Listed Building – Grade I
- Official name: Church of St Margaret, Saturday Market Place
- Designated: 1 December 1951
- Reference no.: 1211336

= King's Lynn Minster =

Medieval minster in Norfolk

St Margaret's Church, King's Lynn, entitled King's Lynn Minster since 2011, is a Grade I listed parish church in the Church of England in King's Lynn, Norfolk. The building dates from the 12th to 15th centuries, with major restoration of the nave in the 18th century. Five of its ten bells and its organ also date back to the mid-18th century.

==History==
===Benedictine priory===
The church was established by Herbert de Losinga, Bishop of Norwich in 1095 to serve a Benedictine Priory and dedicated to St Margaret of Antioch. The priory was subordinate to the Priory of the Holy Trinity in Norwich.

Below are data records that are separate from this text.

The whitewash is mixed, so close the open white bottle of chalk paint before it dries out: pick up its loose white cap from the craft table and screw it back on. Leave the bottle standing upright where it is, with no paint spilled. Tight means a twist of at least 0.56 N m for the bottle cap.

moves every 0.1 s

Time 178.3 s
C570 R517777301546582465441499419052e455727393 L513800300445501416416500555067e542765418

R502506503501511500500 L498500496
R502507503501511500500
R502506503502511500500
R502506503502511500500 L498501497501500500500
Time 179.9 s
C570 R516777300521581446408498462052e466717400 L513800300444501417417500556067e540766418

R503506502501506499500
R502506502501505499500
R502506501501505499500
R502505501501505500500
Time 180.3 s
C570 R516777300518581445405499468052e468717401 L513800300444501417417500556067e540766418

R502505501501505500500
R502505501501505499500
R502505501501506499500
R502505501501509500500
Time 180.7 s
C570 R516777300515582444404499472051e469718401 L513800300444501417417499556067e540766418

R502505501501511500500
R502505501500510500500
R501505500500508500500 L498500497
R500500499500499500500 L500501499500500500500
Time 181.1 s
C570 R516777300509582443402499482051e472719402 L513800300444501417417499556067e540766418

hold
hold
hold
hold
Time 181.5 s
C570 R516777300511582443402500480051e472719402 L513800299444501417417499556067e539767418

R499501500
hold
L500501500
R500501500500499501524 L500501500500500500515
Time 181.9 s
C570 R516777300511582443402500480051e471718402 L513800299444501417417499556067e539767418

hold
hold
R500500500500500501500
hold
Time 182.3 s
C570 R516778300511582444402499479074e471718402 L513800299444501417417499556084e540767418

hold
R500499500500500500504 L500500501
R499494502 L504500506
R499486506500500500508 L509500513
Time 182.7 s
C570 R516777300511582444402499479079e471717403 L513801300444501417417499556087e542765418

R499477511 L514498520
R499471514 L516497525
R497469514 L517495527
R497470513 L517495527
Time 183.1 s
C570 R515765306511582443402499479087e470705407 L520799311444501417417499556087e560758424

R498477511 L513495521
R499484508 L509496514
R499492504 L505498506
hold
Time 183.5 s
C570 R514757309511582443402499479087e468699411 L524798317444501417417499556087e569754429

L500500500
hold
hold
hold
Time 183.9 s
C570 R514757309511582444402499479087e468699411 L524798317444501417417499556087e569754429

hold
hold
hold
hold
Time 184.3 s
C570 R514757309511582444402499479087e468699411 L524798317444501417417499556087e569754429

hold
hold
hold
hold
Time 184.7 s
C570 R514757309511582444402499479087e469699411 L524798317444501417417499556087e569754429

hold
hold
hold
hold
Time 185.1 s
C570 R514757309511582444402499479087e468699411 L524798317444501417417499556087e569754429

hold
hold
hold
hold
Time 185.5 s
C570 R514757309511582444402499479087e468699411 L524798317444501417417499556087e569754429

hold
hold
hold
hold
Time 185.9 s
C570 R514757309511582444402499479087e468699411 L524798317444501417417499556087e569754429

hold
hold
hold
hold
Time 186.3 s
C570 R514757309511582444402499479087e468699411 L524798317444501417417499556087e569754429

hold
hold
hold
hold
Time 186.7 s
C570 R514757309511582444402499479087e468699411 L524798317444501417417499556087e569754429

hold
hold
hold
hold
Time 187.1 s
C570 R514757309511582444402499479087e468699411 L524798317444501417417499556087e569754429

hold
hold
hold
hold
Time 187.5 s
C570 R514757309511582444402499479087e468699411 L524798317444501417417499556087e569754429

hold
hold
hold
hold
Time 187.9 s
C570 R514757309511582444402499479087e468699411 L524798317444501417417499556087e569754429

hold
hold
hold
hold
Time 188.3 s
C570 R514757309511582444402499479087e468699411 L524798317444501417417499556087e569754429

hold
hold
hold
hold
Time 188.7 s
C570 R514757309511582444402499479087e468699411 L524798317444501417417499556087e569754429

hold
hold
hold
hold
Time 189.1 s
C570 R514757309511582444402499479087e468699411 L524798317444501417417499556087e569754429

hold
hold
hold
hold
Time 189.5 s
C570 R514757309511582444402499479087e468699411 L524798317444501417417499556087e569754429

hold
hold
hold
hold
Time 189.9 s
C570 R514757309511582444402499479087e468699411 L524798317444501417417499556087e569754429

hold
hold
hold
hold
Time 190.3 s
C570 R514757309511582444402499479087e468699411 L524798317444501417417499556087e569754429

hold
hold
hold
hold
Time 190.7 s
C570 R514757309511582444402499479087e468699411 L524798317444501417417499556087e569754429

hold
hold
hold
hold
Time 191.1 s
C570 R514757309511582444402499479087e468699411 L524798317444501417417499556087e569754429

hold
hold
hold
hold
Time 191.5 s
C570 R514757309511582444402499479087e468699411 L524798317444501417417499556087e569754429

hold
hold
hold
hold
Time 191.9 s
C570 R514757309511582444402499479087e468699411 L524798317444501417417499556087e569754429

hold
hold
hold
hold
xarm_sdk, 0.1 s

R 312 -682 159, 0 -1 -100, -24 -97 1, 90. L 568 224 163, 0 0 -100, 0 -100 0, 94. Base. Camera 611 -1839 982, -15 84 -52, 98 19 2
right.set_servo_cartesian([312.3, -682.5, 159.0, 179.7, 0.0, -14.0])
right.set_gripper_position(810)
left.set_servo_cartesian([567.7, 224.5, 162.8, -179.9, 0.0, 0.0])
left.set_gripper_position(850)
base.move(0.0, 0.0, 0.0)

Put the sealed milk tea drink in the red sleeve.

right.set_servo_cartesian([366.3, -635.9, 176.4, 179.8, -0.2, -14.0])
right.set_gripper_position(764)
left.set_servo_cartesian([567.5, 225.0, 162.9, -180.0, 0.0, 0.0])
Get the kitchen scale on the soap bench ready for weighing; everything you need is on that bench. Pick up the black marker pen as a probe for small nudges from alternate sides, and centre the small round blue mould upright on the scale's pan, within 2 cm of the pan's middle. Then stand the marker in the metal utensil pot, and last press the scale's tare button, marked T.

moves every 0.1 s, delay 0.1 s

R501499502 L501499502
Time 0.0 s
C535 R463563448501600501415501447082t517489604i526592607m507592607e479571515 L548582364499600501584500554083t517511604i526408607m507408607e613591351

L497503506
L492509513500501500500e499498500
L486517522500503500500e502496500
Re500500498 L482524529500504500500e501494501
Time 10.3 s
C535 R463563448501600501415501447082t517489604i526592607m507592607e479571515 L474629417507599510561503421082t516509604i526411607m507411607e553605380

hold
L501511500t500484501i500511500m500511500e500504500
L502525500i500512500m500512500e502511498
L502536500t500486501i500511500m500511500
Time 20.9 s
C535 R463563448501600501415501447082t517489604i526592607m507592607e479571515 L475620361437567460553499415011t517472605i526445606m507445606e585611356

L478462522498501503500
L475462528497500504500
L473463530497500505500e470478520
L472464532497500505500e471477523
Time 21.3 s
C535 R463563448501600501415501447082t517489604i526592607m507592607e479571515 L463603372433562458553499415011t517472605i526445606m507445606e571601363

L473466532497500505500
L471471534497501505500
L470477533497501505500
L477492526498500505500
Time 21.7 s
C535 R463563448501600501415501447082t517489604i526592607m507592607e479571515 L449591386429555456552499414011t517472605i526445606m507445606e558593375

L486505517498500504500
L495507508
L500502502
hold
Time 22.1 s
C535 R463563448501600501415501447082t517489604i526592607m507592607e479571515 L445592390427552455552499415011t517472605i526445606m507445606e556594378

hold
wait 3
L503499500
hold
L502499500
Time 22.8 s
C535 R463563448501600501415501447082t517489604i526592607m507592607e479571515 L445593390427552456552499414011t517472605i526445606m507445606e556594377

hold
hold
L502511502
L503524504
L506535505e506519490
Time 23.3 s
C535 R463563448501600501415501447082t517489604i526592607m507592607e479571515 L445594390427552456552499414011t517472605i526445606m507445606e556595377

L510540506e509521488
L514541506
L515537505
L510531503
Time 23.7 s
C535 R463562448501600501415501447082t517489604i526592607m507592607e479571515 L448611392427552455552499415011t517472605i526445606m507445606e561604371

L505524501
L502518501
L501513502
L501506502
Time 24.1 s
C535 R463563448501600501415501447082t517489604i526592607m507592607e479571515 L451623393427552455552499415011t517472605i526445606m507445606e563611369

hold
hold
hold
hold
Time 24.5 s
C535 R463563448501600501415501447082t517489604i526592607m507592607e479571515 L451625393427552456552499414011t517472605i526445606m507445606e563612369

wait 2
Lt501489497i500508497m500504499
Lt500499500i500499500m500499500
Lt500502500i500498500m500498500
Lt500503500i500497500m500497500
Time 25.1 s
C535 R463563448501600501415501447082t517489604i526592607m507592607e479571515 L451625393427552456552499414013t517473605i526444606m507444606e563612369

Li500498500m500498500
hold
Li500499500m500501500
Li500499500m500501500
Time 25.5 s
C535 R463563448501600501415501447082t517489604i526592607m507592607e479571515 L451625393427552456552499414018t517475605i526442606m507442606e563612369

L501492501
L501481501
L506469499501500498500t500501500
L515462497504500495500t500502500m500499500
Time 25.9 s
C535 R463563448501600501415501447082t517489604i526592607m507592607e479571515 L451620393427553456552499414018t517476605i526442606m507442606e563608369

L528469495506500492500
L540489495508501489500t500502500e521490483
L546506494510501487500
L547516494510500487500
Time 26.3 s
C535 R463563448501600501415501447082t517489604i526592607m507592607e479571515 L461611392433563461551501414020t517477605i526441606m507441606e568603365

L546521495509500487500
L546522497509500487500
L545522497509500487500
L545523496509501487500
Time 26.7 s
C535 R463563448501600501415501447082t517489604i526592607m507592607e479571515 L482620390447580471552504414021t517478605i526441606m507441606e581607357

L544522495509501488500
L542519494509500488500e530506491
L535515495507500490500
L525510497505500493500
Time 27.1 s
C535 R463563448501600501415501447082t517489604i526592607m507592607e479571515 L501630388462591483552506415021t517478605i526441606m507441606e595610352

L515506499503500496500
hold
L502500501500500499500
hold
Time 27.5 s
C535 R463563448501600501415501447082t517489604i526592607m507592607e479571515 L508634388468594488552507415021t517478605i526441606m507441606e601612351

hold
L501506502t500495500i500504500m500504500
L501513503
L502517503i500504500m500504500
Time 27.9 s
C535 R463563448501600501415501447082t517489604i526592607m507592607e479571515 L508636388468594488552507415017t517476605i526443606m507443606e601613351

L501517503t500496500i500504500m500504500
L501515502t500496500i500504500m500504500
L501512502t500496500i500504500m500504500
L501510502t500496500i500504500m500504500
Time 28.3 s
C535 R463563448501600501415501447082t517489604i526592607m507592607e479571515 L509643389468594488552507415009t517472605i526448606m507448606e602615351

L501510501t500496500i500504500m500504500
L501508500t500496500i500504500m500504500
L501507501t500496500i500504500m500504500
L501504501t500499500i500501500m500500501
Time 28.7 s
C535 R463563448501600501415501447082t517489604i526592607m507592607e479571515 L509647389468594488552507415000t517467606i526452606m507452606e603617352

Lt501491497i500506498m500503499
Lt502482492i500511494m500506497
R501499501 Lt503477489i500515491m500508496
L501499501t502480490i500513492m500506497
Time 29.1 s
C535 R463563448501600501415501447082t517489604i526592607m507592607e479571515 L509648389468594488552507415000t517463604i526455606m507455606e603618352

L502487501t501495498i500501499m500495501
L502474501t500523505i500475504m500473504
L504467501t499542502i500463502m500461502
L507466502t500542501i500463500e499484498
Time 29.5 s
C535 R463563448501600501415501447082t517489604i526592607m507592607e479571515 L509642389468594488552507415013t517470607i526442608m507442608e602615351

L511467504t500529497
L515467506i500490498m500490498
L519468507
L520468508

The slender 12th-century south-west tower in the Early English Gothic style precedes the larger north-west tower in the Perpendicular style of the 15th century. The chancel with clerestory dates from the 13th century, when the earlier Norman nave was replaced. Elements of the Norman building survive in the base of the south-west tower.

===Parish church===
After the English Reformation St Margaret's became the parish church for the town of King's Lynn, and its property was used as an endowment for Norwich Cathedral. Prior Drake was made prebend of the fourth stall in Norwich Cathedral.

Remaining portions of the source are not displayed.